I lift my sister to you God. You know our situation. You know Father but she rests heavy on my heart and mind and I give her to you. Whatever it is going on with her please above all soften her heart to you. Let her seek you out. Let her see that everything is alright with you Father God. If is your will let her reach out to this family and realize we all love her. Maybe we all failed in that department growing up but the love is still there.

We are so undeserving of your love Father. Help me show your love that fills me to others.
Be with my brother Jonathan Lord heal him quickly and let the pain be minimal.

I hand my family over to you Lord and know they are in your hands

I love you Jesus

Amen

Wednesday, January 13, 2010

Constant State/ Prayer

It amazes me that everyday I walk with the Lord's hand in my life... Isn't that amazing? Isn't it amazing that I can always grasp that hand when I need Him. That He is always there. Family, friends, people, the human race fail us , but never God. He is constant. He is almighty. He never leaves us ... Ever... Even in the scariest moments of our lives He is right with us. I love that! I love you Lord!

I am asking for your blessing tonight as I go and be with a bunch of beautiful women who serve you Lord. Bless this meeting. Fill it with your presence and your peace. Thank you for these women Lord. Thank you for their friendship and fellowship and love for you. Thank you that we are able to meet and talk freely about you.

Please be with my close friend Father, whose going through a trial in her life. Her husband is being deployed again and it is very hard on her. Keep her strong and let her lean on you.

Bless my brother Caleb Father as he goes to the Youth Group at our church.
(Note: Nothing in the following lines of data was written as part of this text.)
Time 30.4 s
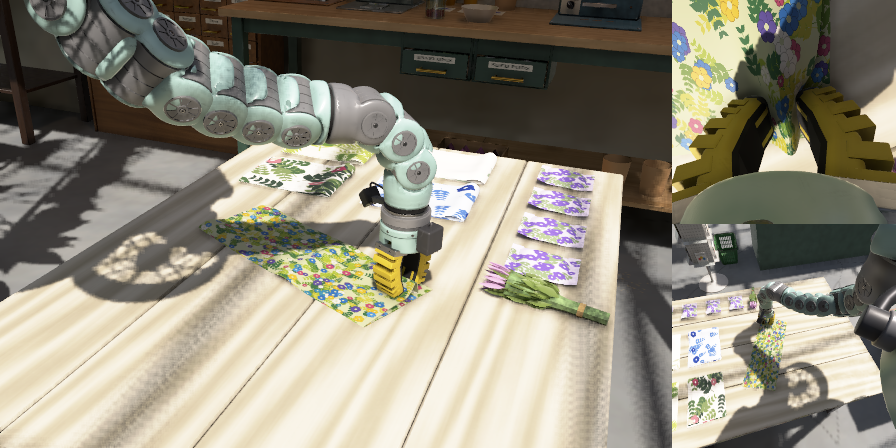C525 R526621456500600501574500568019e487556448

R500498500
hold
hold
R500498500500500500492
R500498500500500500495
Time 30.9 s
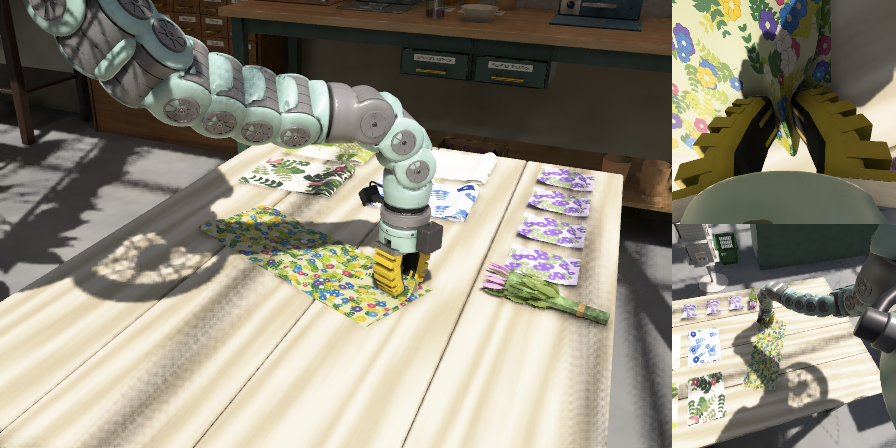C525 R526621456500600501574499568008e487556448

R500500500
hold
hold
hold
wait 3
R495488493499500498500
Let your presence flood that body of believers Father and consume them. Just saturate that place with your love and Spirit Lord and rock their world!

Please be with my brother tomorrow as he goes into surgery for his mouth. I lift him up to you. Watch over him please and let the surgery go smoothly and the pain be minimal. Be with my Mother Lord God and let her get through Jonathan's surgery and recovery. Give her a renewed strength in you God.
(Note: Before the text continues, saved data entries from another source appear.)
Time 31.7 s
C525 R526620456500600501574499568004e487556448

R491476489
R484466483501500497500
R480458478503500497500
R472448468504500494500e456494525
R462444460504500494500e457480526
Be with my James tonight Father. Watch over him and the boys. I know he is so exhausted. Give him the energy he needs to deal with 2 tired boy Lord. Let them be good for him and go down easily Father.


Amen!

Tuesday, January 12, 2010

Prayer Request

Lord God, I come to you and lift up Eli to you Lord. Father, it seems he is having so many worldly issues. His sister especially is worried and I ask that you just soften his heart to your will and presence. Acknowledge you and let you reign over his heart. Whatever legal issues or unlawful run ins he is having, let him look to those in past tense and become new in you Father. Let him lean on you and realize you are the only way. Ease his sisters heart father and give her your unending peace. Help her trust that you will take care of it.

Thank you Father,

Amen

Who am I?

I am still stunned by how the Lord showers down his blessing. When I am in need He is there. When I am in distress He is my refuge. How undeserving I am. I stand in awe of his magnificence every day. Who am I to receive this love? I am no one. I am a face among the masses of faces blurred by the world. Yet, God can see my face. He can look down upon me and pick me out of the crowd.He can see me more clearly than I do. And he loves me. Me!
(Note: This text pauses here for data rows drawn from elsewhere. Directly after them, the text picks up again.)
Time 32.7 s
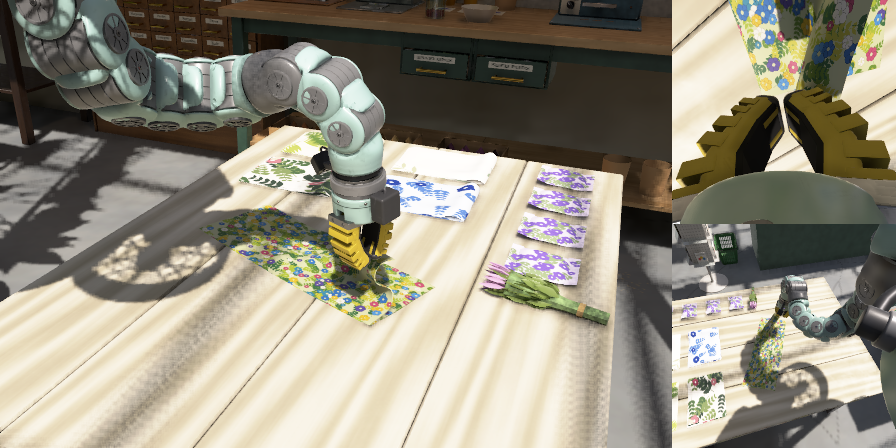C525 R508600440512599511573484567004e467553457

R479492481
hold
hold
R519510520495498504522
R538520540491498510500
What a revelation to know the God loves me. I look back at who I was, wandering about lost. And like a light piercing my heart He called out to me to come to Him. Who am I to hear the voice of God? Who am I to sit the presence of the Holy Spirit and let it wash over me? I am a child of God. Do you know how amazing that is to me... Thank you Lord, for reaching out into my darkness and finding my hand. For guiding me to the places you want me. For filling me with your Spirit and washing away my despair, my shame, my sorrow. Thank you for the new person you have created. Thank you for the burning fire in my heart for you. Thank you for piercing that darkness even when I didn't acknowledge you. You were there. Always. Never forsaking me.

I am rocked by the majesty of God. The only words I truly have are, Thank you Father!